A SENTIMENTAL STORY FROM THE DIARY OF A DREAMER


FIRST NIGHT

It was a wonderful night, such a night as is only possible when we are
young, dear reader. The sky was so starry, so bright that, looking at
it, one could not help asking oneself whether ill-humoured and
capricious people could live under such a sky. That is a youthful
question too, dear reader, very youthful, but may the Lord put it more
frequently into your heart!... Speaking of capricious and ill-humoured
people, I cannot help recalling my moral condition all that day. From
early morning I had been oppressed by a strange despondency. It suddenly
seemed to me that I was lonely, that every one was forsaking me and
going away from me. Of course, any one is entitled to ask who "every
one" was. For though I had been living almost eight years in Petersburg
I had hardly an acquaintance. But what did I want with acquaintances? I
was acquainted with all Petersburg as it was; that was why I felt as
though they were all deserting me when all Petersburg packed up and went
to its summer villa.
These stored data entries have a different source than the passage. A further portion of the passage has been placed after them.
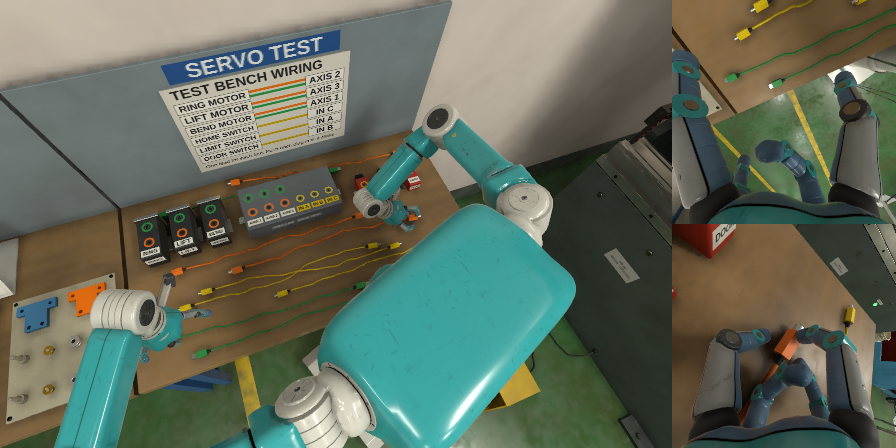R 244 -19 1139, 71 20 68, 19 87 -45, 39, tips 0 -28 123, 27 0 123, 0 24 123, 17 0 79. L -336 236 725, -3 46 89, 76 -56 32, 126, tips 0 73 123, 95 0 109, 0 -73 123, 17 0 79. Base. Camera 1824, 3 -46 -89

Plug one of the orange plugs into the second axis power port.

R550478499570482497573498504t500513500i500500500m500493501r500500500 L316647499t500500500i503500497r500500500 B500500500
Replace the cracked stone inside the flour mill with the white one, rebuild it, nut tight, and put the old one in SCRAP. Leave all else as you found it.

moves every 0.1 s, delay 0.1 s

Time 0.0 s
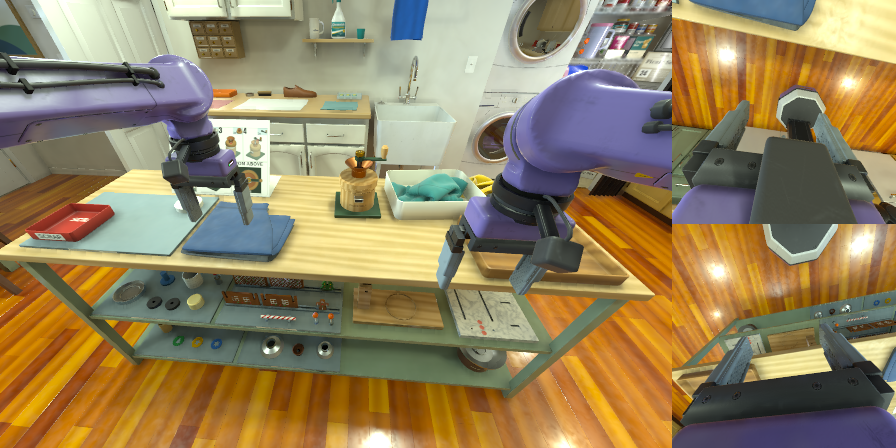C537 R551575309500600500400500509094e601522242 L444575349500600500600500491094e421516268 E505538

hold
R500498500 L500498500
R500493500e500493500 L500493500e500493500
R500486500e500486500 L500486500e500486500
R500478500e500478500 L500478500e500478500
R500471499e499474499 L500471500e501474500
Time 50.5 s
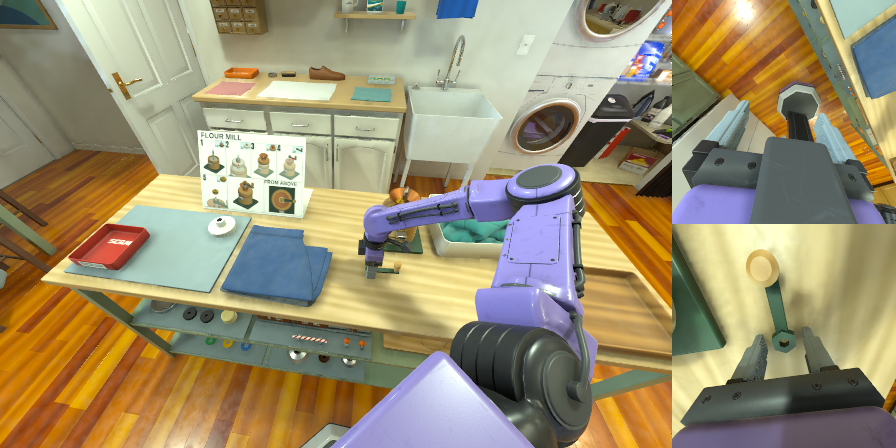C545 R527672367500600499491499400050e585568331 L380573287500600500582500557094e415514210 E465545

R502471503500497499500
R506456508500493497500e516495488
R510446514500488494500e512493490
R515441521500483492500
I felt afraid of being left alone, and for three
whole days I wandered about the town in profound dejection, not knowing
what to do with myself. Whether I walked in the Nevsky, went to the
Gardens or sauntered on the embankment, there was not one face of those
I had been accustomed to meet at the same time and place all the year.
They, of course, do not know me, but I know them. I know them
intimately, I have almost made a study of their faces, and am delighted
when they are gay, and downcast when they are under a cloud. I have
almost struck up a friendship with one old man whom I meet every blessed
day, at the same hour in Fontanka. Such a grave, pensive countenance; he
is always whispering to himself and brandishing his left arm, while in
his right hand he holds a long gnarled stick with a gold knob. He even
notices me and takes a warm interest in me. If I happen not to be at a
certain time in the same spot in Fontanka, I am certain he feels
disappointed. That is how it is that we almost bow to each other,
especially when we are both in good humour. The other day, when we had
not seen each other for two days and met on the third, we were actually
touching our hats, but, realizing in time, dropped our hands and passed
each other with a look of interest.

I know the houses too. As I walk along they seem to run forward in the
streets to look out at me from every window, and almost to say:
"Good-morning! How do you do? I am quite well, thank God, and I am to
have a new storey in May," or, "How are you? I am being redecorated
to-morrow;" or, "I was almost burnt down and had such a fright," and so
on. I have my favourites among them, some are dear friends; one of them
intends to be treated by the architect this summer. I shall go every day
on purpose to see that the operation is not a failure. God forbid! But I
shall never forget an incident with a very pretty little house of a
light pink colour. It was such a charming little brick house, it looked
so hospitably at me, and so proudly at its ungainly neighbours, that my
heart rejoiced whenever I happened to pass it. Suddenly last week I
walked along the street, and when I looked at my friend I heard a
plaintive, "They are painting me yellow!" The villains! The barbarians!
They had spared nothing, neither columns, nor cornices, and my poor
little friend was as yellow as a canary. It almost made me bilious. And
to this day I have not had the courage to visit my poor disfigured
friend, painted the colour of the Celestial Empire.

So now you understand, reader, in what sense I am acquainted with all
Petersburg.

I have mentioned already that I had felt worried for three whole days
before I guessed the cause of my uneasiness. And I felt ill at ease in
the street--this one had gone and that one had gone, and what had become
of the other?--and at home I did not feel like myself either.